Les conditions de pression sont proches de celles rencontrées dans le contexte géologique profond (1500-2000 m). La température atteint classiquement 40 à 65 °C suivant les gradients géothermiques des sites considérés. Une température de 80°C permet d’augmenter les cinétiques de dissolution et de précipitation

Ces conditions opératoires sont tirées des travaux réalisés dans le cadre du Programme ANR Géocarbone-Intégrité (2006-2009) qui fixait notamment des températures et pression de 80ºC et 150 bars respectivement (Credoz et al., 2009 ; Hubert 2009).

Le CO2 possédant la propriété d’être un bon solvant de l’eau, une troisième expérience a donc été menée en conditions anhydres sur un mois avec seulement la roche et le CO2(SC), pour juger de l’impact du fluide supercritique sur la roche argilo-gréseuse.
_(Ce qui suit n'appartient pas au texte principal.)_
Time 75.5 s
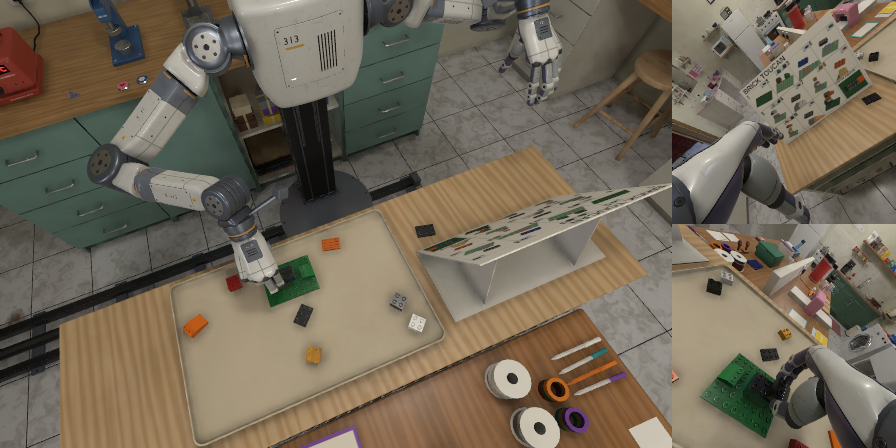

Dans un système de stockage géologique, les couvertures sont en conditions réductrices de l’ordre de -200 à -150 mV. (Gaucher et al., 2006). Dans la majeure partie des travaux expérimentaux réalisés à l’air ambiant (Eh = +400 mV) sur les réservoirs et les couvertures, la réactivité du système est malheureusement soumise aux conditions oxydantes de l’étude expérimentale. Des phénomènes d’oxydation sont susceptibles d’être observés après réaction (Montes-Hernandez et al., 2003).

Suite aux études de sensibilité réalisées sur le système Solution/Roche/CO2 en fonction des conditions redox du milieu, un protocole a été réalisé pour s’affranchir au maximum de l’activité du dioxygène atmosphérique sur le système avant l’injection de CO2. Les circulations consécutives d’argon et de CO2-H2 au sein du réacteur permettent d’atteindre des potentiels redox proches de 0 mV. Dans les travaux de De Lima et al. (2009), l’augmentation de la durée de ces circulations permet même de se placer en conditions réductrices (~ -100 mV).

Les expériences sont menées sur un mois et trois mois qui sont les durées nécessaires pour l’observation de changements significatifs sur les minéraux argileux et carbonatés.

A la fin de chaque expérience, les réacteurs sont mis à refroidir à température ambiante pendant 24 h et le CO2 gazeux est ensuite purgé pendant 6 h. Le solide est séparé de la solution par centrifugation à 7000 rpm pendant 10 min. La solution est acidifiée (avec HNO3 suprapur) et placée au froid (4°C) avant analyse.

L’acidité et la salinité de la solution à 80°C pouvant corroder l’enceinte du réacteur, les concentrations en Fe, Ni, Cr sont contrôlées.

La méthode de caractérisation du solide et de la solution avant et après réaction est explicitée dans l’Annexe « Méthode de caractérisation utilisée ».

1.3. RESULTATS

Deux expériences similaires ont été menées avec la roche de Chinle, la solution saline NaCl 0,1M et le CO2(SC) à 80°C et 150 bars, l’une à un mois, l’autre à 3 mois. En parallèle, une expérience avec CO2(SC) anhydre et une expérience avec argon ont été réalisées.

Une première caractérisation a été réalisée par DRX (Figure 13) pour discerner les grandes évolutions des minéraux carbonatés d’une part (cinétiques réactionnelles plus importantes), puis les minéraux argileux et silicatés d’autre part (cinétiques réactionnelles plus faibles). Les observations et analyses MEB permettent de confirmer les résultats obtenus par DRX et de caractériser l’évolution cristalline des minéraux (voir Annexes, méthodes de caractérisation).

1.3.1.

Evolution des minéraux carbonatés :

Après DRX sur préparation désorientée, l’évolution la plus marquante est la dissolution totale de la calcite pure initiale (à 3,02 Å) après réaction de 30 et 90 jours (Figure 13 ; spectres bleu et rouge respectivement), alors que la calcite substituée par Mg (2,99 Å) ne semble pas altérée. Une calcite-Mg secondaire aurait pu également reprécipiter.